JUDY McCUMSTIE speaks highly of the Spruikers' Box. "It's an opportunity to come along and argue or read a poem. This seems very Glebe," says the organiser of the Glebe Street Fair.
The first Glebe Street Fair was held in 1983. It was the Glebe Food Fair then - a series of stalls from local restaurants between Parramatta and St Johns roads.
"At that point Glebe Point Road was a vibrant, bustling, multicultural area that had established itself as an eat street," McCumstie says. "Every end of the world was represented in a cafe or restaurant somewhere on Glebe Point Road."
At some point during the next seven years, the name changed and the road closed. Performers were given stages. Stalls extended beyond the restaurants. "It has reflected the stylistic changes you see over the inner city in terms of culture," McCumstie says.
"[In] 1990, that was the gothic stage. Everyone was dressed in black. It was like a spin-off in bohemian thinking from Sydney University, spreading down Glebe Point Road."
Stallholders were pallid, in McCumstie's memory - they sold Dr Martens and reflected the crowd. Then the colour came and things changed again. "Everyone was doing their hair with different colours and . . . mohawks any Roman centurion would be jealous of."

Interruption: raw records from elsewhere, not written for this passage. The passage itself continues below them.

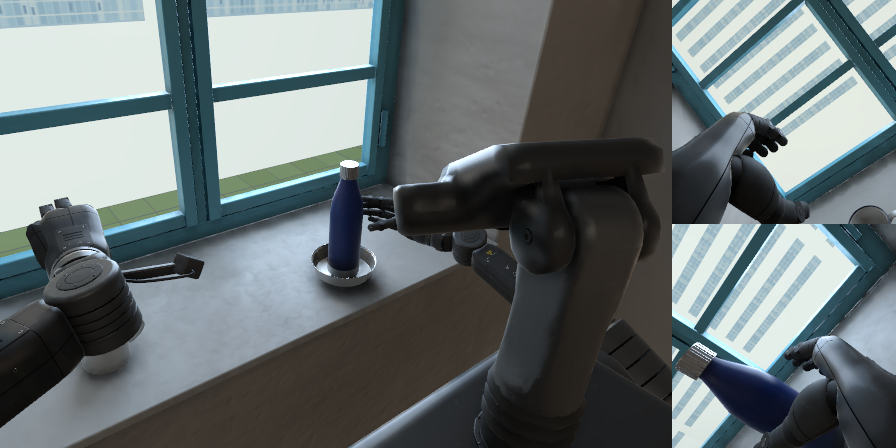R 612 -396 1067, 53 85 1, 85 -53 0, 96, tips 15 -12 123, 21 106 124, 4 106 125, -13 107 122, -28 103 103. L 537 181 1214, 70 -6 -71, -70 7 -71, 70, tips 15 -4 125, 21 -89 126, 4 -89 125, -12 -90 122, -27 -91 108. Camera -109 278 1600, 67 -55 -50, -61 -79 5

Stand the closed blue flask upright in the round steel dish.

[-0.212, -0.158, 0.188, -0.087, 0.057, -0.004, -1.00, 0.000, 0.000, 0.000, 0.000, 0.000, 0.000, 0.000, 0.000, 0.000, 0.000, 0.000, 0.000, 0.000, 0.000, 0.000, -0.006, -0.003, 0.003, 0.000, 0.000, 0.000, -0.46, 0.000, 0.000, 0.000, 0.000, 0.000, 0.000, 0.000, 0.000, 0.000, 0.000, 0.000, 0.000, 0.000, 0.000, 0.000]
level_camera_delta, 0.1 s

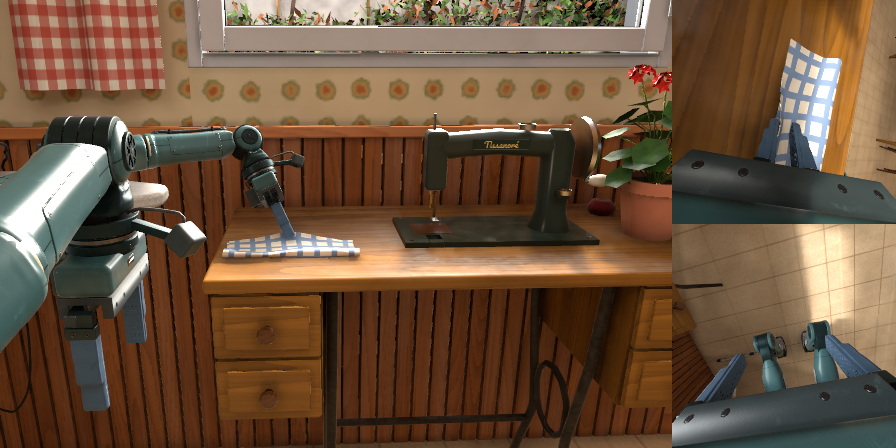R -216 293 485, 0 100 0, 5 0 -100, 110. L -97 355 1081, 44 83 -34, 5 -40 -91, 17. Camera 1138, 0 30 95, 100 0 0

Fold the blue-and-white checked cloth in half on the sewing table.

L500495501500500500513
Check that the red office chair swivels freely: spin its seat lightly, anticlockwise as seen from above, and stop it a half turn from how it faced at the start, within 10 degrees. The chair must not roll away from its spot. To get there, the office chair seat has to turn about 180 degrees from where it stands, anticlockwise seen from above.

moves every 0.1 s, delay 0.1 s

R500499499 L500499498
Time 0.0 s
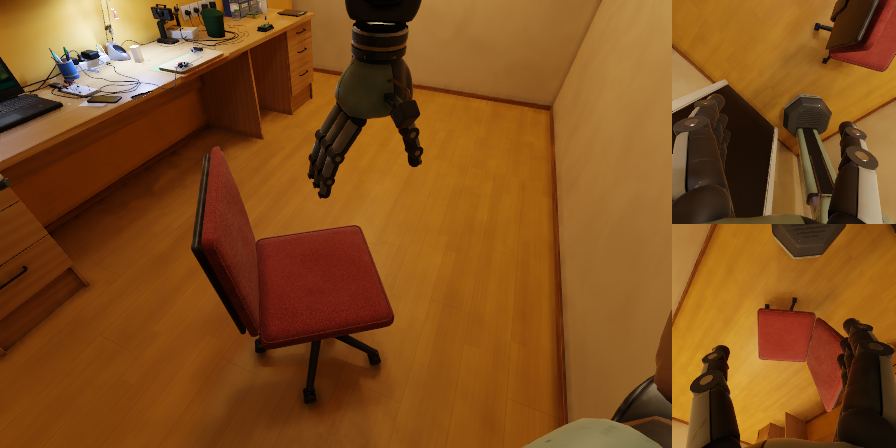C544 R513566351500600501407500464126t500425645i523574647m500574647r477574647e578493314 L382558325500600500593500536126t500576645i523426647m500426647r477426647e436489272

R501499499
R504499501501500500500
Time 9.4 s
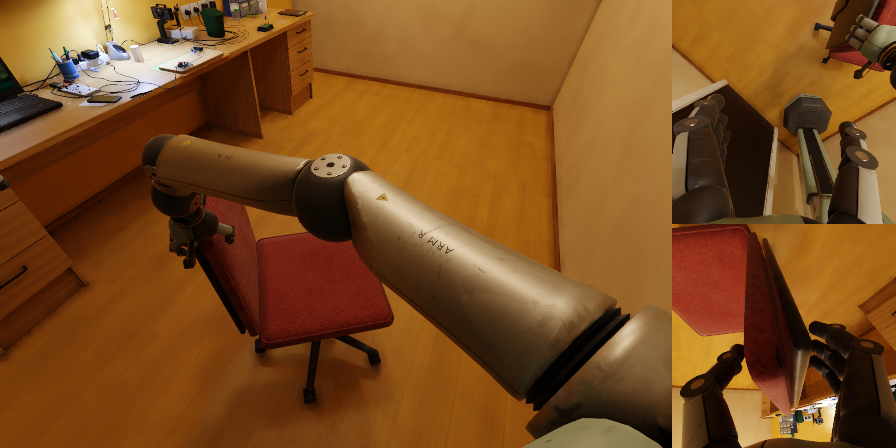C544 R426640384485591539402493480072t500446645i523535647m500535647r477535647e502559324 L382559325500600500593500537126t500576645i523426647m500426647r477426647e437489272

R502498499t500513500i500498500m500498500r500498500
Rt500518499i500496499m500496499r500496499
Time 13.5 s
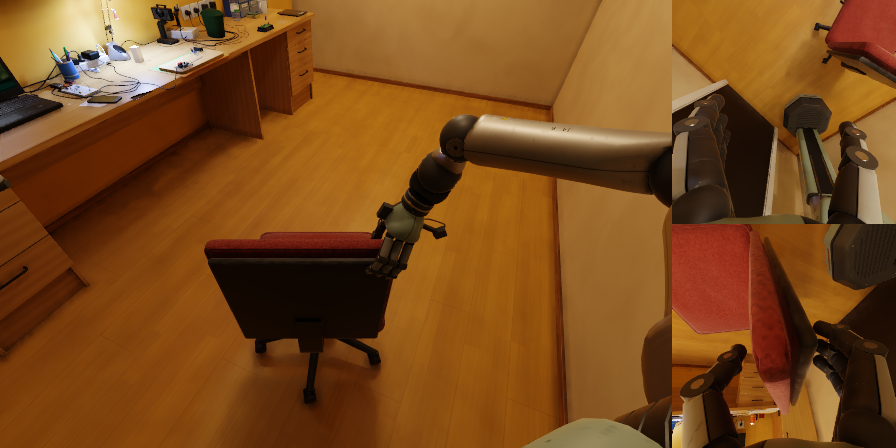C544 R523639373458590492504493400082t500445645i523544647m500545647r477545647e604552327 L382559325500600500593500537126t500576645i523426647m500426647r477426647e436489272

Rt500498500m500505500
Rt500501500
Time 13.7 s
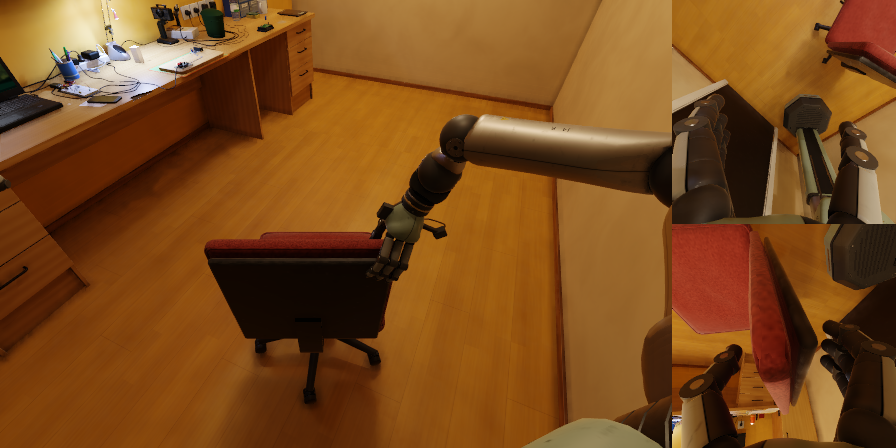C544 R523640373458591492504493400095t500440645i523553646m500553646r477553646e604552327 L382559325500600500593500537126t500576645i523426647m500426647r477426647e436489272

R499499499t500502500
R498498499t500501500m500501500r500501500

This year, the fair's 25th anniversary, things change once more. There is a circus theme, with performances by Circus Solarus and Mojo JuJu and the Snake Oil Merchants, stalls from country NSW and as far as Queensland, a Santa Claus and a dog parade. "We've got some absolutely fabulous variety in the stalls coming this year," McCumstie says. "My concept of this is that it's a whole kilometre of Christmas presents end-to-end.
"And food as well - that's one thing that has continued from the past."
GLEBE STREET FAIR Sunday, 10am-5pm, Glebe Point Road, Glebe, glebestreetfair.com, free."